Эти отношения дали ему очень много. Открытый, лишенный
гордыни и эгоизма Майкл с легкостью вызывал симпатию и завоевывал расположение
женщин и с такой же легкостью впитывал в себя все, чему мог у них научиться. Им
нравилось ездить с ним в Нью-Йорк, на Ривьеру или в Грецию и наблюдать, с каким
восторгом воспринимал он все увиденное. Они обсуждали с ним любимую музыку,
любимых художников, любимые блюда, свои предпочтения в одежде или мебели.
Элизабет учила его выбирать подходящие костюмы от братьев Брукс и рубашки от
Пола Стюарта. Джудит повела его в модный мужской магазин, где они купили первые
в его жизни элегантные безделушки, необходимые преуспевающему мужчине. Она
приучила его посещать лучшие парикмахерские салоны, познакомила с европейскими
винами, показала, как правильно готовить пасту, и объяснила, почему музыка
эпохи барокко не менее прекрасна, чем его любимая классика.

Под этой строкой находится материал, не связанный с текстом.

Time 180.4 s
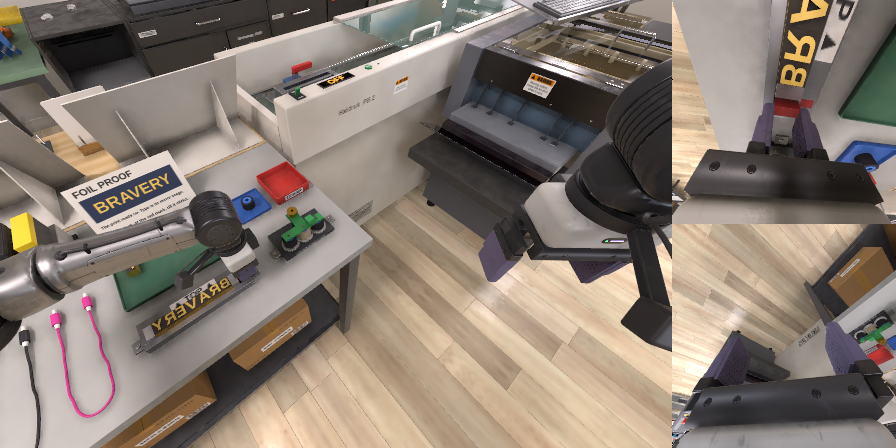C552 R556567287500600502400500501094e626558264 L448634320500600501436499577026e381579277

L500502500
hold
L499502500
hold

Майкл посмеивался над всем этим, однако всегда был прилежным
учеником. Обе женщины поддразнивали его из-за веснушек на лице, склонности к
излишнему весу и вечно норовившей залезть прямо в голубые глаза челки. Они без
конца повторяли, как он нравится их родителям, прохаживались насчет его обаяния
«мальчугана-забияки» и утверждали, что он неотразим в черном галстуке. Элизабет
называла Майкла «грубиян с золотым сердцем», а Джудит дала ему прозвище Драчун.
В свою очередь Майкл таскал их на боксерские матчи «Золотой перчатки», на
баскетбол и в хорошие бары, где они пили пиво. По воскресеньям в парке
Голден-Гейт он втолковывал своим спутницам, как отличить футбольный матч от
игры в регби, и даже готов был научить их приемам уличной самообороны, возникни
у них такое желание. Последнее предложение высказывалось скорее ради шутки.

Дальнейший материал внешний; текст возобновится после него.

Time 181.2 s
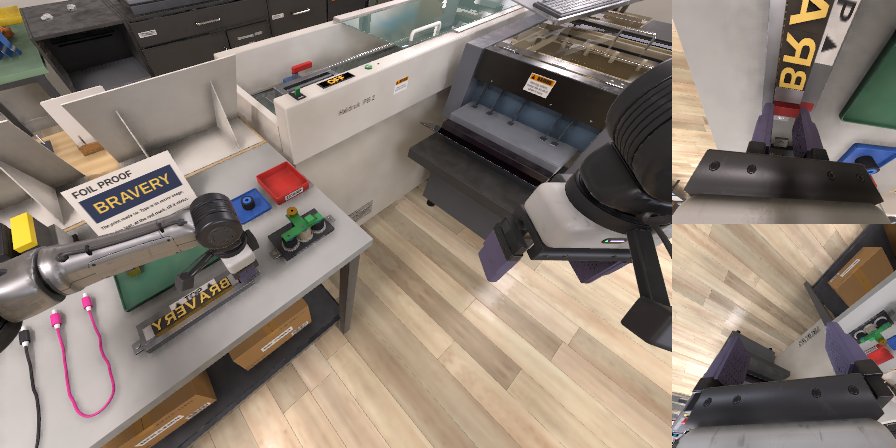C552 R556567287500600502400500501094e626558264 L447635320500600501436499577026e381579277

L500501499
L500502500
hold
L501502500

Майкл водил обеих женщин на оперные спектакли и симфонические концерты, которые
посещал с поистине религиозным рвением. А Элизабет и Джудит познакомили его с
творчеством Дейва Брубека, Майлса Дэвиса, Билла Эванса и «Кронос-квартета».
Восприимчивость и страстность Майкла, казалось, могли
соблазнить кого угодно.
Следует, однако, признать, что женщины находили весьма
привлекательными не только достоинства Майкла, но и его недостатки. Когда он
сердился или пугался чего-либо, то мгновенно превращался в насупленного
мальчишку с Ирландского канала, причем превращение совершалось с большой
убедительностью и уверенностью, а главное – с определенной долей
подсознательной сексуальности. Обеих спутниц Майкла восхищали его ремесленные
навыки – умение обращаться с молотком и гвоздями, равно как и его бесстрашие.
Страх? Конечно же, Майкл втайне испытывал это чувство: он
страшился унижения, его до сих пор преследовали иррациональные детские страхи.
Но страх перед чем-то реальным? Такого страха Майкл не знал. Если раздавался
крик о помощи, он первым бросался на улицу выяснять, что случилось.